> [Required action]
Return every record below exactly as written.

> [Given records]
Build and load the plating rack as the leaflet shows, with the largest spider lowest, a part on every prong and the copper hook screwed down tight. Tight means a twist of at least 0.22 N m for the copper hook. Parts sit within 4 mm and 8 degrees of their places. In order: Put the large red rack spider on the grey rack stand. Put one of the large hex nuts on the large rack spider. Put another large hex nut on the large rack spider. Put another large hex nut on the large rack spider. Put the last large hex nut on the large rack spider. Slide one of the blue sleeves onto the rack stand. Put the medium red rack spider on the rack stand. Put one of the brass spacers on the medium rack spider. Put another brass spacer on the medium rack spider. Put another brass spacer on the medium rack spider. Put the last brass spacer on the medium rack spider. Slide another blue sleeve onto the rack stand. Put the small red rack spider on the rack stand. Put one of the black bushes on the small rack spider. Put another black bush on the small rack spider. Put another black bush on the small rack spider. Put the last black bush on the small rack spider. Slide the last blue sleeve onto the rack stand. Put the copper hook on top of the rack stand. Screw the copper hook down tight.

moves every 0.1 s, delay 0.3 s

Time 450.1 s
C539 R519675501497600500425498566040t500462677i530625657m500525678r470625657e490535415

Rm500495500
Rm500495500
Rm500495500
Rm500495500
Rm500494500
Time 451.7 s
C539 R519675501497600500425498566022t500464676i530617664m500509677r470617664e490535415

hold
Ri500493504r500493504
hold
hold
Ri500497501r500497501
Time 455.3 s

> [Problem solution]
Build and load the plating rack as the leaflet shows, with the largest spider lowest, a part on every prong and the copper hook screwed down tight. Tight means a twist of at least 0.22 N m for the copper hook. Parts sit within 4 mm and 8 degrees of their places. In order: Put the large red rack spider on the grey rack stand. Put one of the large hex nuts on the large rack spider. Put another large hex nut on the large rack spider. Put another large hex nut on the large rack spider. Put the last large hex nut on the large rack spider. Slide one of the blue sleeves onto the rack stand. Put the medium red rack spider on the rack stand. Put one of the brass spacers on the medium rack spider. Put another brass spacer on the medium rack spider. Put another brass spacer on the medium rack spider. Put the last brass spacer on the medium rack spider. Slide another blue sleeve onto the rack stand. Put the small red rack spider on the rack stand. Put one of the black bushes on the small rack spider. Put another black bush on the small rack spider. Put another black bush on the small rack spider. Put the last black bush on the small rack spider. Slide the last blue sleeve onto the rack stand. Put the copper hook on top of the rack stand. Screw the copper hook down tight.

moves every 0.1 s, delay 0.3 s

Time 450.1 s
C539 R519675501497600500425498566040t500462677i530625657m500525678r470625657e490535415

Rm500495500
Rm500495500
Rm500495500
Rm500495500
Rm500494500
Time 451.7 s
C539 R519675501497600500425498566022t500464676i530617664m500509677r470617664e490535415

hold
Ri500493504r500493504
hold
hold
Ri500497501r500497501
Time 455.3 s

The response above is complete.